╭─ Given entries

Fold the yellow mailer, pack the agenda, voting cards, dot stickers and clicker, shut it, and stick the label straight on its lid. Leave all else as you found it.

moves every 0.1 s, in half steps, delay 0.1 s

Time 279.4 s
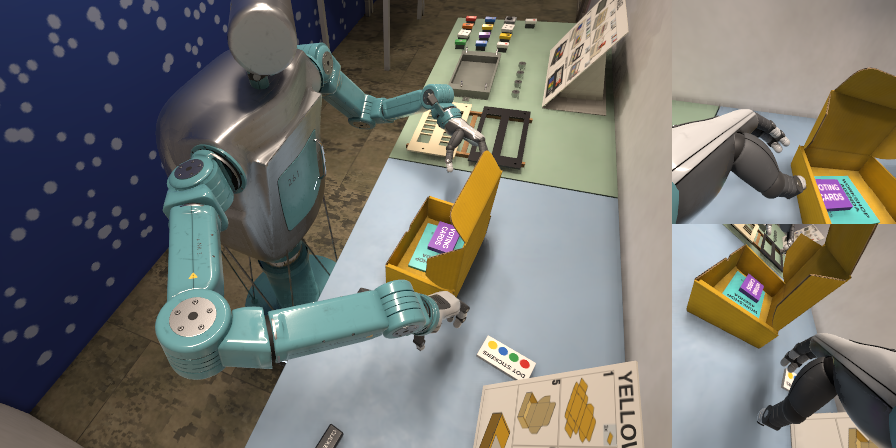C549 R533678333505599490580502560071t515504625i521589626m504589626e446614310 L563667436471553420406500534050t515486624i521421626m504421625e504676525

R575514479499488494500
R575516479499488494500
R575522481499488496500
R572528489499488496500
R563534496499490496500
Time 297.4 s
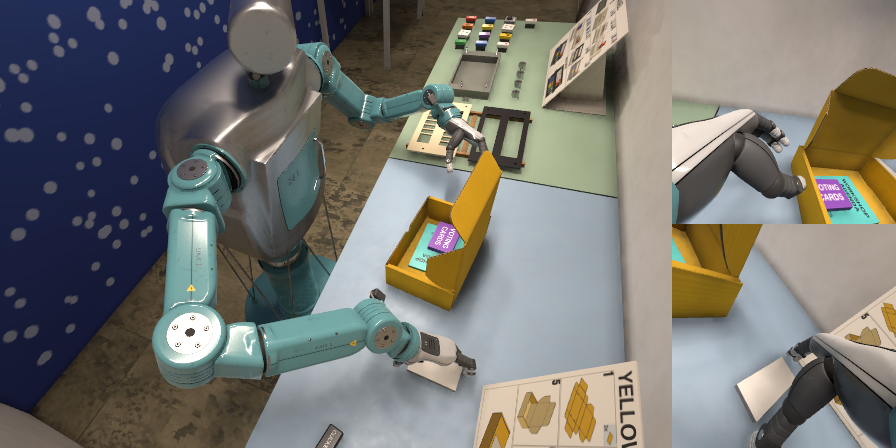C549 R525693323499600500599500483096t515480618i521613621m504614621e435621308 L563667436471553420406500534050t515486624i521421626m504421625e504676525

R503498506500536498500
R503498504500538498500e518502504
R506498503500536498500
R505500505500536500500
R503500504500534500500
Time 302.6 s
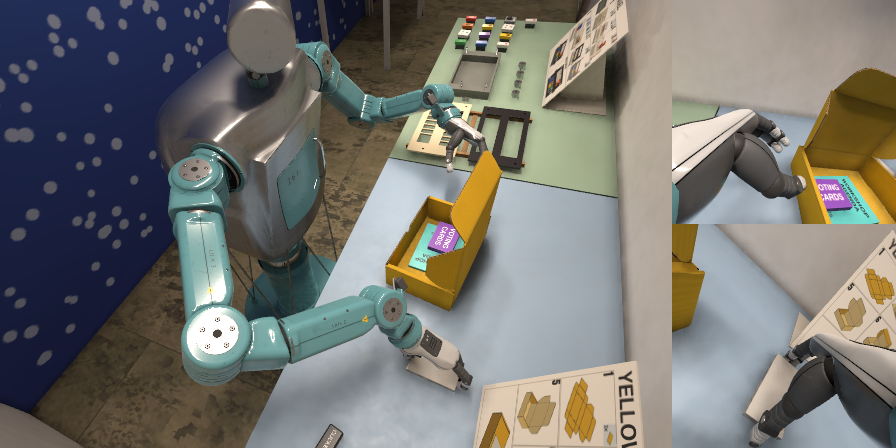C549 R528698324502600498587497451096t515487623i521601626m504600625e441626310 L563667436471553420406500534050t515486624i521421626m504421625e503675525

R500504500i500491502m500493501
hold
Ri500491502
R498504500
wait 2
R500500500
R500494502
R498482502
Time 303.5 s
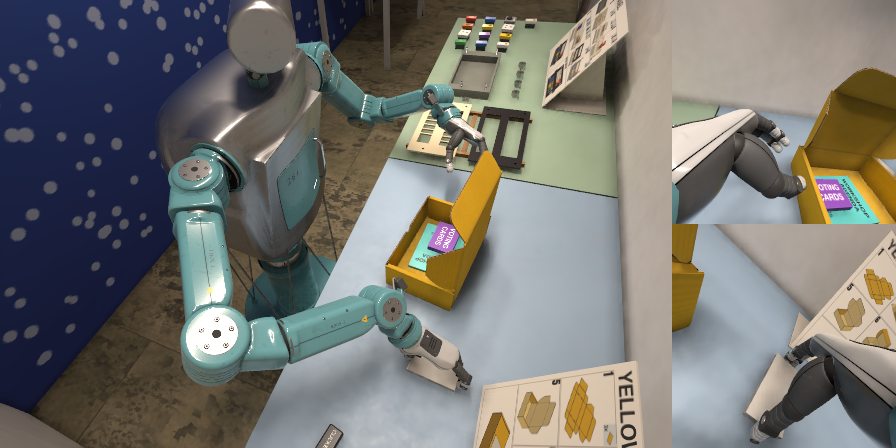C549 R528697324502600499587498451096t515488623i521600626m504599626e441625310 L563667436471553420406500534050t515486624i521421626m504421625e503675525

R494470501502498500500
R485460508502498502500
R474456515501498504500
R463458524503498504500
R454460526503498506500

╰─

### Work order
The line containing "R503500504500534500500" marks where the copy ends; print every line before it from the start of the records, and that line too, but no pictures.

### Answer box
Fold the yellow mailer, pack the agenda, voting cards, dot stickers and clicker, shut it, and stick the label straight on its lid. Leave all else as you found it.

moves every 0.1 s, in half steps, delay 0.1 s

Time 279.4 s
C549 R533678333505599490580502560071t515504625i521589626m504589626e446614310 L563667436471553420406500534050t515486624i521421626m504421625e504676525

R575514479499488494500
R575516479499488494500
R575522481499488496500
R572528489499488496500
R563534496499490496500
Time 297.4 s
C549 R525693323499600500599500483096t515480618i521613621m504614621e435621308 L563667436471553420406500534050t515486624i521421626m504421625e504676525

R503498506500536498500
R503498504500538498500e518502504
R506498503500536498500
R505500505500536500500
R503500504500534500500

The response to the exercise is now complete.